Project will move community into the '21st century' as hazardous septic tanks are replaced
Not just a pipe dream: RAK residents hail new Dh25m sewerage network
Relieved residents and traders say they have "finally entered the 21st century" as a new Dh25m sewerage network nears completion.
Foul odours, insects and waste water have long plagued the community in the Al Mairid area of the emirate.
But hazardous septic tanks are now being replaced with a modern sewerage system, lifting a 'great weight' off the shoulders of those who live and work in the area.
The project started towards the end of 2017 and 80 percent of the new network - which will serve 565 residences and businesses - is to be operating fully soon.
The scheme will be fully completed by the end of the year.
“We have finally entered the 21st century,” said Saeed Ali, a 43-year-old Emirati, who owns a two-store villa in Al Mairid.
“A great weight has been lifted off my shoulders, worrying all the time about the septic tank and the bad smells associated with the process of emptying. The process itself was not pleasant,” said Mr Ali.
“I’m glad and thankful for all of the efforts made to make our lives easier and we are proud that the government continues to carry out projects to upgrade the area and we offer them all our support,” said Mr Ali.
Another resident said that the insulation of the sewerage connection only took about ten days and will offer a great relief from odours and insects.
“I always worry about the tank, if it’s full or not or needs to be emptied or not yet, whether I can still use water to clean the house or will the tank will overflow?
“All of these issues were our regular concerns along with foul odours and insects attracted by the waste tank,” said Amna Rashid, an Emirati mother-of-five living in a villa.
“It’s one of the essentials that every residential unit must have and we are glad that we will finally have a proper sewerage network,” she said.
An Egyptian laundry manager said that the sewage pipes can be seen in front of the shop but they don’t have a connection yet.
He is eagerly awaiting the day sewerage network is fully operational.
“They didn’t start digging yet, although the pipes have been visible in front of the shop for almost a year,” said Ashraf Saqir, manager of Al Reesha Al Baydaa laundry in Al Mairid.
“We can’t wash clothes in the shop as we are not connected with the wastewater network yet. We can’t even rinse the floor with water. We only use a mop as per the landlord instructions,” he said
Mr Saqir said that the landlord empties the septic tank every 15 days and any extra water usage can cost more money.
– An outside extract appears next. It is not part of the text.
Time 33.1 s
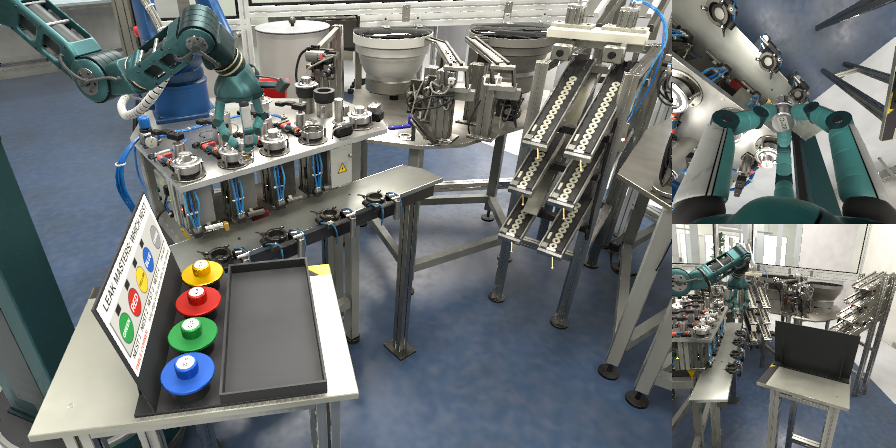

“I send the clothes to another place in order to be washed and that costs us more money and adds extra charges on the customers, but having a sewerage network would save us up to 50 per cent of the cost and will help us offer faster services with fewer charges,” he said.
"So our customers can pay only Dh5 for a piece of clothing instead of Dh10," he said.
Ahmed Al Hammadi, Director General of RAK Services Department, said that the project aims to improve people’s quality of life, reduce the environmental impact and health risks associated with the septic tanks.
“The project will contribute effectively in keeping the groundwater safe from any pollution that might accrue from an accidental septic tank leakage, preserves the environment and reduce any health risks associated with the existence of the tanks and limit the public exposure to toxic gases and foul odours,” said Al Hammadi.
“It will also reduce the tankers traffic on the roads and improve people’s quality of life,” he said.
The emirate announced the opening of six new recycling plants last April in a bid to increase recycling levels from 14 per cent to 75 per cent by 2021.
The RAK Waste Management Agency launched the six recycling locations to help divert more of its waste away from landfill.